Emily Richards' blueberry recipes
Published Friday, July 28, 2017 1:04PM EDT
Last Updated Friday, July 28, 2017 1:18PM EDT
Balsamic Blueberry Compote
This compote is perfect to serve with your favourite roast or alongside a cheese platter for a twist.

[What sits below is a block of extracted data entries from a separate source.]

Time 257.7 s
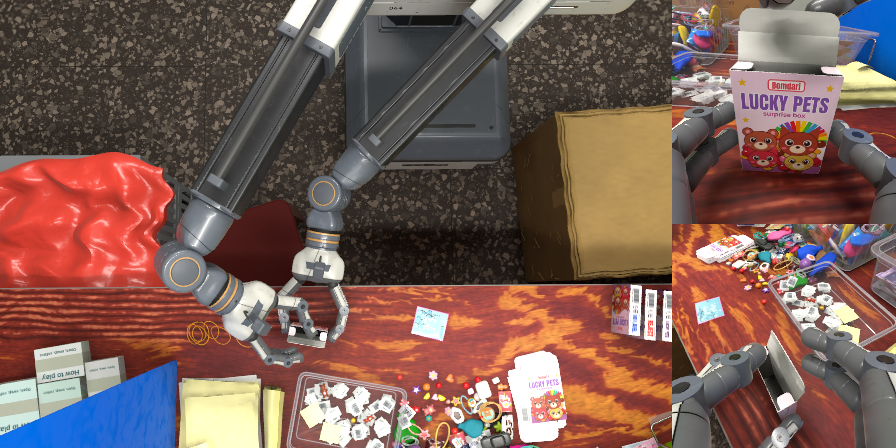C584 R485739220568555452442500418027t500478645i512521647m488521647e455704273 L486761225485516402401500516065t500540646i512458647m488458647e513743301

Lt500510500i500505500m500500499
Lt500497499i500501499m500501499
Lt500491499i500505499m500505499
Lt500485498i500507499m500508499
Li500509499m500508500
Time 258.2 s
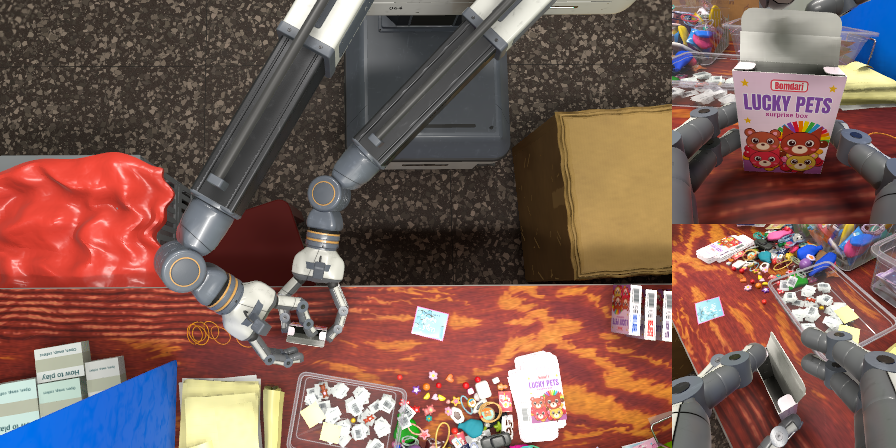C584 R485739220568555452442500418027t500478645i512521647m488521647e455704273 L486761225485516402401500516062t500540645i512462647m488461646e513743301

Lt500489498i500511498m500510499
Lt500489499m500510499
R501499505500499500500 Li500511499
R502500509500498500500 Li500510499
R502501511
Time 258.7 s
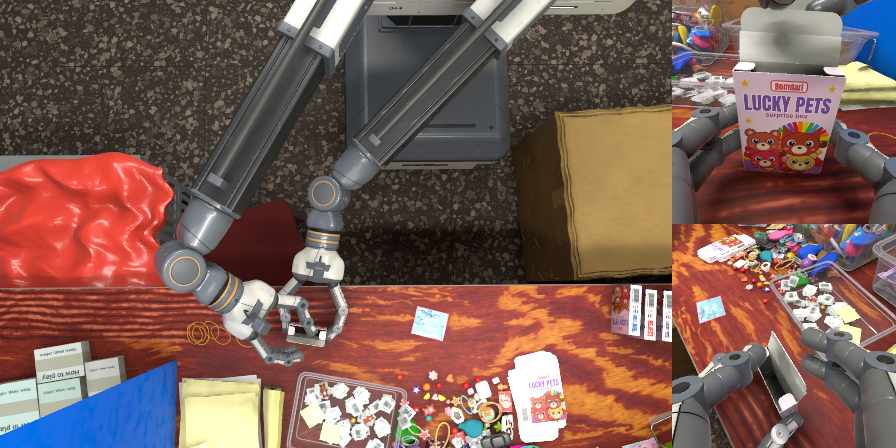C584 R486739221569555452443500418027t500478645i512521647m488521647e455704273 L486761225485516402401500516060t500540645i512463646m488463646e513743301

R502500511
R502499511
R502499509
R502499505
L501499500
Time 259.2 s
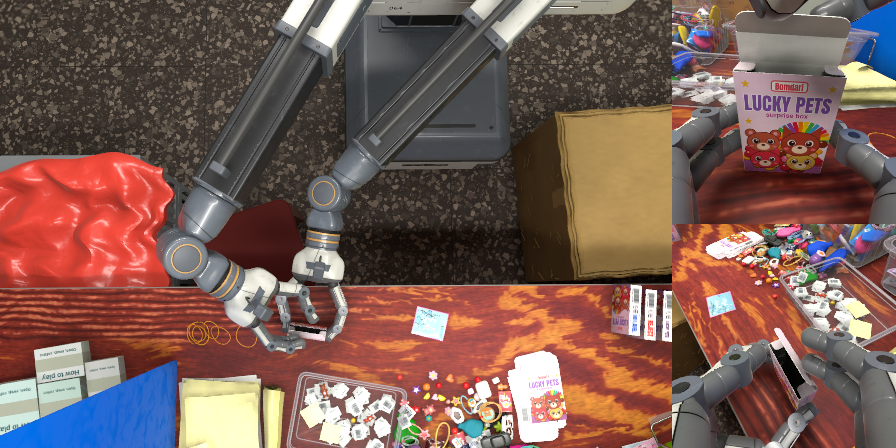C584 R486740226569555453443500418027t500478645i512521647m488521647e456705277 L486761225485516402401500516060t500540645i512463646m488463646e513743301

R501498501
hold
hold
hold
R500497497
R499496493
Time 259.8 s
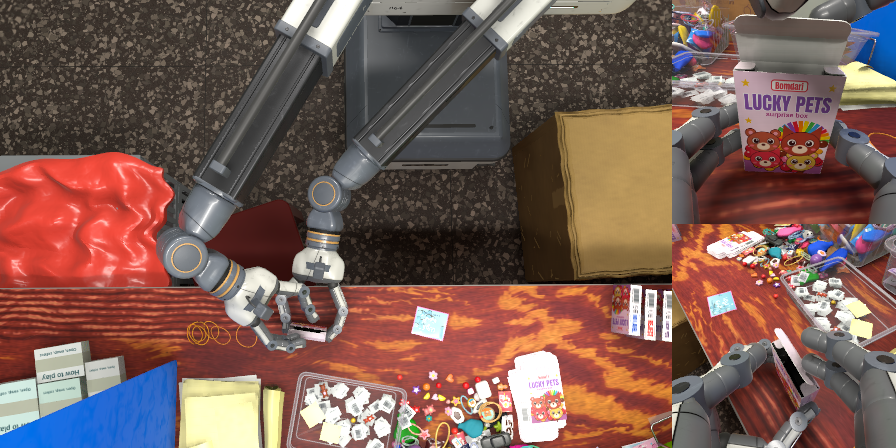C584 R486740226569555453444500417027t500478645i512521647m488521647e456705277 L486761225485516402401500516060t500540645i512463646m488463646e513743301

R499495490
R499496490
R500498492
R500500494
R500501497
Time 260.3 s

Makes 1 1/2 cups (375 mL).
1 tbsp (15 mL) canola oil
1 shallot, finely chopped
2 cloves garlic, minced
3 cups (750 mL) fresh Ontario blueberries
3 tbsp (45 mL) aged balsamic vinegar
Pinch each salt and fresh ground pepper
In a saucepan, heat oil over medium heat and cook shallot, garlic and blueberries, stirring often for 5 minutes or until softened. Add vinegar; cover and reduce heat to medium-low for 5 minutes. Remove lid and stir salt and pepper. Cook for 3 minutes or until thickened slightly. Let cool completely before serving.
Blueberry Margarita Punch Bowl
Your next get together should include a unique drink like this! Leave out the tequila for a kid friendly version.
Makes about 8 cups (2 L).
3 cups (750 mL) blueberry juice
2 cups (500 mL) orange juice
2 cups (500 mL) limeade or lemonade
3/4 cup (175 mL) tequila (optional)
2 cups (500 mL) frozen Ontario blueberries
1 lime, sliced
In a large punch bowl or pitcher combine blueberry and orange juice, limeade, tequila if using and blueberries. Add ice cubes and lime and stir well before serving.
Blueberry Coffee Cake Muffins
These muffins have a little surprise inside that will remind you of a coffee cake and cheesecake all wrapped up in one! I hope you enjoy making them with local blueberries now and frozen ones later in the year. It’s always a fabulous surprise to freeze local berries in season now to enjoy during those cold winter months.
Makes 10 muffins
1 1/2 cups (375 mL) all purpose flour
2 tsp (10 mL) baking powder
1/2 tsp (2 mL) ground cinnamon
1/4 tsp (1 mL) salt
1/2 cup (125 mL) butter, softened
1/2 cup (125 mL) granulated sugar
1 tsp (5 mL) vanilla
3/4 cup (175 mL) milk
1 cup (250 mL) fresh blueberries
1/3 cup (75 mL) cream cheese, softened
4 tsp (20 mL) granulated sugar
1/2 tsp (2 mL) vanilla
3 tbsp (30 mL) each all purpose flour and brown sugar
1 tbsp (15 mL) butter, softened
Filling: In a small bowl, stir together cream cheese, sugar and vanilla; set aside.
Streusel Topping: In a small bowl, mix flour, sugar and butter until crumbly mixture forms; set aside.
In a bowl, whisk together flour, baking powder, cinnamon and salt; set aside.
In a large bowl, beat butter and sugar until fluffy. Beat in egg and vanilla. Alternately stir in 3 additions of flour and 2 of the milk until almost combined. Stir in blueberries.
Spoon 1 heaping tbsp (15 mL) of batter among 10 greased or paper lined muffin tins. Spoon heaping teaspoonful of the cream cheese mixture into centre of each. Top with remaining batter. Sprinkle each muffin with topping mixture.
Bake in centre of 375 F (190 C) oven for about 20 minutes or until tester inserted in centre comes out clean. Let cool in pan before serving.